Trigger Dataflow pipelines with Cloud Functions written in Clojurescript

Torbjørn Vatn
unacastlabs
Published in
4 min readMar 10, 2017

--

Dataflow

What’s the challenge?

Here at Unacast we utilize Cloud Dataflow from Google quite extensively and we have both batch based and streaming pipelines. While the streaming pipelines are started on deploy and streams messages from PubSub, the batching pipelines need to be created and started by some external system. This is typically an application that either has some CRON-like schedule or that listens for changes in a Cloud Storage bucket. I must admit it feels a bit cumbersome to set up a separate app for triggers like this, as the Dataflow code itself is uploaded and run in its entirety in the Cloud.?

Wouldn’t it be nice if we could use some Google Cloud hosted service for these triggers as well?

Enter App Engine CRON Service and Cloud Functions

This blog post by Google demonstrates how one can use App Engines CRON functionality to trigger Dataflow periodically or Cloud Functions to start pipelines when a file is uploaded/changed in a Cloud storage bucket. The latter was exactly what I needed for my latest Dataflow project so I sat out to create a POC of this approach. The rest of this post is a summary of what I discovered.

Prerequisites

The setup consists of three moving parts:

  • A self-executable Dataflow pipeline jar file.
  • A Cloud Storage bucket that where files get added periodically by a partner of ours.
  • A Cloud Function configured to run each time something changes in that bucket.

I had already written the actual Dataflow pipeline code in Clojure using Datasplash and I’ll refer to that as pipeline.jar in the code examples later on. Since I already was in Clojure mode with the pipeline code I decided to try writing the Cloud Function in Clojurescript instead of vanilla Javascript. My colleague Martin had already proven that you can write such functions in several different languages that compiles to Javascript, including Clojurescript.

Generating index.js and package.json

Since Clojurescript is a language that compiles to Javascript we’ll have to start with setting up the tools to do the code generation. Here’s a simplification of how my Leiningen project.clj file looks:

Now I can run lein do npm install, cljsbuild once to install my npm dependencies, generate a package.json and compile the index.js file.

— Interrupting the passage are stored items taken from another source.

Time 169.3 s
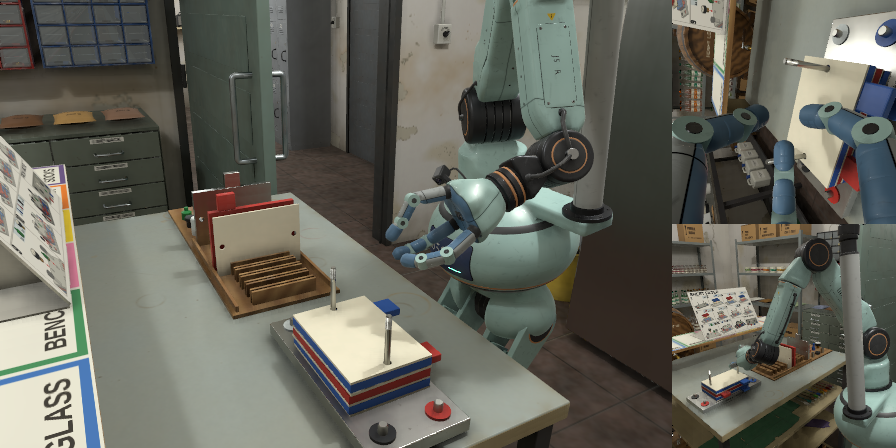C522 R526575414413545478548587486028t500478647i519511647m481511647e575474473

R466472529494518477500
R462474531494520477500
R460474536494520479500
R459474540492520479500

What ends up in the index.js file is defined in some Clojurescript that looks like this:

It’s a bit of a mouthful, but the main takeaways are:

  • The pipeline-example-trigger function has to be exported to act as the entry point used by GCF.
  • The incoming raw-event that the function receives when a something happens in the bucket gets parsed and the name and the bucket fields are extracted.
  • The execute-jar-file function uses node-jre to spawn a java process that starts the pipeline-standalone.jar executable with the necessary arguments.
  • The -> proc parts are there to handle logging and events from the child process and making sure the Cloud Function callback gets called when the java process is done submitting the Dataflow pipeline.

Deploying the function to GCF

Now we’re ready to deploy the function to see it in action. I use the Google Cloud CLI to deploy and start the function on GCF, like this:

gcloud beta functions deploy pipeline-example-trigger \ --local-path target/pipeline-example \ --stage-bucket [STAGE BUCKET] \ --trigger-bucket [BUCKET TO WATCH]

The --local-path and --stage-bucket arguments are the locations the source of the functions should be copied from and to. --trigger-bucket is the GCS bucket this function should be watching for changes.

The proof is in the pudding

The function is up and running, and as you can see on the right of the graph there it received an event when I used the CLI to simulate a file change in the bucket it is watching.

gcloud beta functions call pipeline-example-trigger \ --data '{"name": "file-name", "bucket": "bucket-name"}'

And the logging works as expected.

Closing thoughts

Google Cloud Functions had just entered beta state when this post was written, so understandably it has some rough edges and some missing features. E.g. I’d like a way of providing my own zip file to deploy instead of having to point to a directory with sources because it’d make using a CI/CD service like CircleCI a lot easier. Being able to write functions in a JVM language instead of just Javascript would also make the exercise I’ve done here, albeit fun and interesting, unnecessary.

The turnaround for deploying a function to test it is a bit long, especially when you include a quite large jar file like here. Luckily Google has created an emulator that allows us to test the functions locally before deploying them to the cloud. The fact that I developed this in Clojurescript, that has a great REPL for interactive development, also limited the need for actually deploying the code to test it.

My prediction is that we here at Unacast are going to use Google Cloud Functions to simplify and get rid of a lot of complex code in the months to come. Exciting times ahead!

--

--